Temperature regulation goes haywire too. You might break into a sudden sweat, feel flushed with heat across your face and neck, or experience the opposite: chills and goosebumps as if you’ve stepped into a cold room. Some people cycle between hot and cold within the same attack. These shifts happen because your autonomic nervous system, which normally manages body temperature in the background, is being hijacked by the panic response and sending contradictory signals.
How It Differs From a Heart Attack
Because chest pain, shortness of breath, and a racing heart are symptoms of both panic attacks and heart attacks, many people end up in the emergency room convinced they’re having a cardiac event. There are some patterns that can help distinguish the two, though they overlap enough that if you’re unsure, treating it as a potential heart attack is always the safer call.
- Duration: A panic attack peaks within minutes and typically resolves within 5 to 20 minutes. A heart attack won’t get better on its own and can last for hours until you receive medical treatment.
- Pain quality: Panic attacks tend to produce a sharp or stabbing chest sensation, often localized to one spot. Heart attacks more commonly cause a heavy pressure or squeezing that can radiate down the arm, up to the jaw, or into the neck and throat.
- Response to calming: If you slow your breathing, try to relax, and the symptoms gradually ease, that points toward a panic attack. Heart attack symptoms don’t improve with deep breathing or distraction.
- Context: Panic attacks often (though not always) arise during periods of high stress or anxiety. Heart attacks can strike with no emotional trigger at all. That said, panic attacks can also appear out of nowhere, so context alone isn’t reliable.
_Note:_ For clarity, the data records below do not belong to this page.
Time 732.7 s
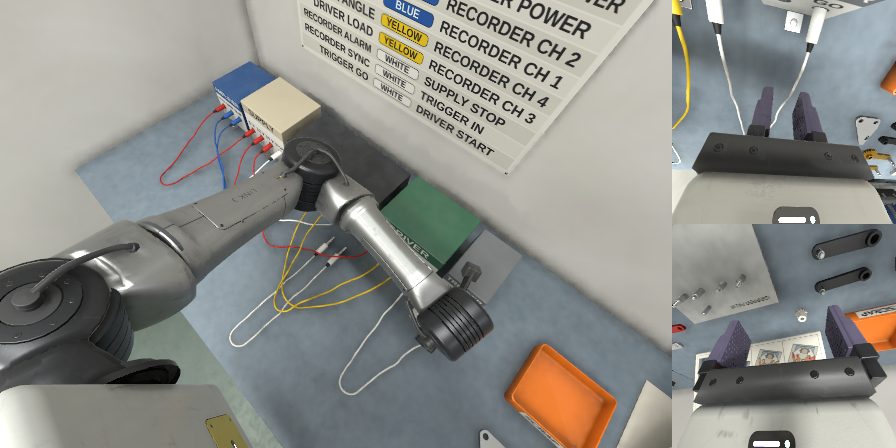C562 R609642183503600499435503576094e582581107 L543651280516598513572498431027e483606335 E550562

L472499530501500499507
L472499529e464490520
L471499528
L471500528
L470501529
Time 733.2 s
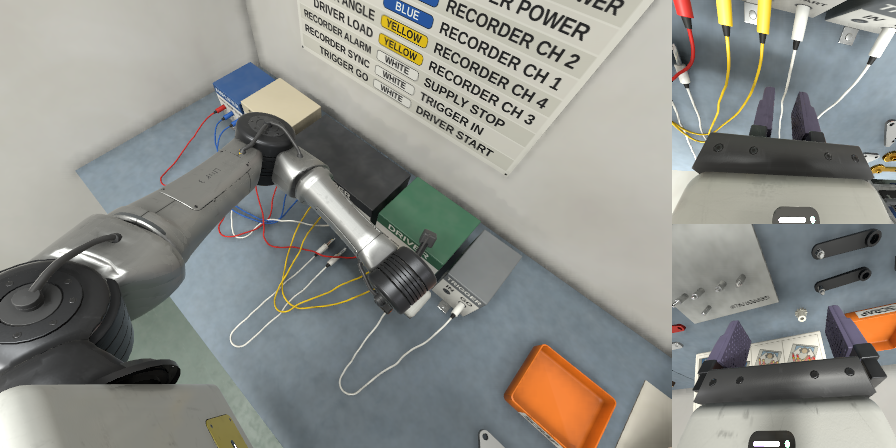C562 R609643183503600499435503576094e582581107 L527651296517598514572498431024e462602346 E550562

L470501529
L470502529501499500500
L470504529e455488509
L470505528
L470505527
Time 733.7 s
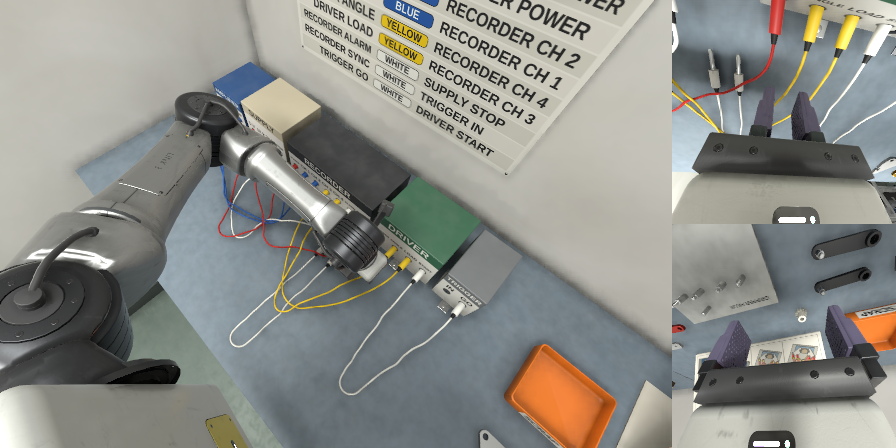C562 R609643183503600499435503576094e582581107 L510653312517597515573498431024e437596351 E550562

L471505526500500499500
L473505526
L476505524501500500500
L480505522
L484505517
What Happens After It Ends
Once the acute wave passes, you don’t just snap back to normal. Most people feel physically drained, as if they’ve just sprinted a mile. Your muscles may ache from the tension you held during the attack. A general sense of fatigue and mental fogginess can linger for hours. Some people describe it as a “panic hangover,” with residual soreness in the chest or jaw from clenching, heavy limbs, and a low-grade headache.
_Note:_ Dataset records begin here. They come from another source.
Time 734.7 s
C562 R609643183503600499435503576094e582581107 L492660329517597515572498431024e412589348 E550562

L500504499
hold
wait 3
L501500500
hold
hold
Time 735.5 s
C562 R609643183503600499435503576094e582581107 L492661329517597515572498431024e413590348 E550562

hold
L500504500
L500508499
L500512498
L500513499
There’s also a psychological residue. After a particularly intense attack, many people develop a quiet vigilance, scanning their body for any sign that another one is starting. A normal heart flutter or a moment of breathlessness after climbing stairs can trigger a jolt of fear that it’s happening again. This hyperawareness of physical sensations is one of the ways isolated panic attacks can evolve into a recurring pattern, because the fear of another attack itself becomes a source of anxiety that keeps the nervous system primed.
Why Your Body Does This
Panic attacks are not a sign of weakness or a character flaw. They’re a misfiring of one of your body’s oldest and most powerful survival systems. The fight-or-flight response evolved to save your life in the face of immediate physical danger, like a predator. During a panic attack, that same system activates fully, releasing the same cascade of hormones and triggering the same cardiovascular, respiratory, and muscular changes it would if you were in genuine mortal danger. The only difference is there’s no bear. Your body is doing exactly what it was designed to do; it’s just doing it at the wrong time.
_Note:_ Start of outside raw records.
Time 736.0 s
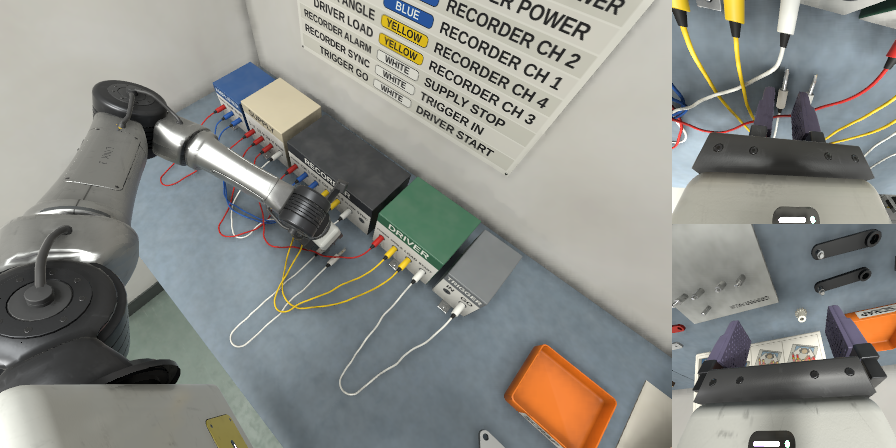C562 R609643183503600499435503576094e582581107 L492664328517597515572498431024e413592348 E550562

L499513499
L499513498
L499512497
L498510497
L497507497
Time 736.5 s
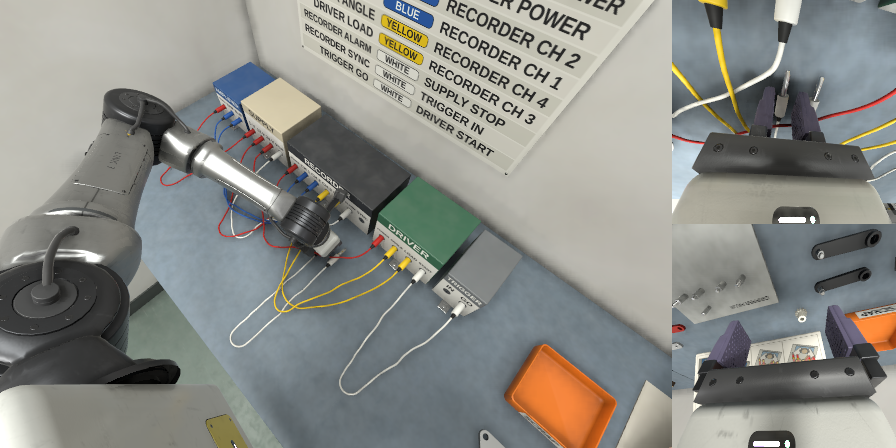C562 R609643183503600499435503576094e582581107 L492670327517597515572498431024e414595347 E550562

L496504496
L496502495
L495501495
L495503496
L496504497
Chronic stress can make this system more sensitive over time. Research on the brain’s threat-detection circuitry shows that prolonged stress physically changes how excitable those neural pathways become, essentially lowering the threshold for triggering a full alarm response. This helps explain why panic attacks often emerge during extended stressful periods rather than at a single dramatic moment, and why they can seem to come out of nowhere once that threshold has been lowered enough.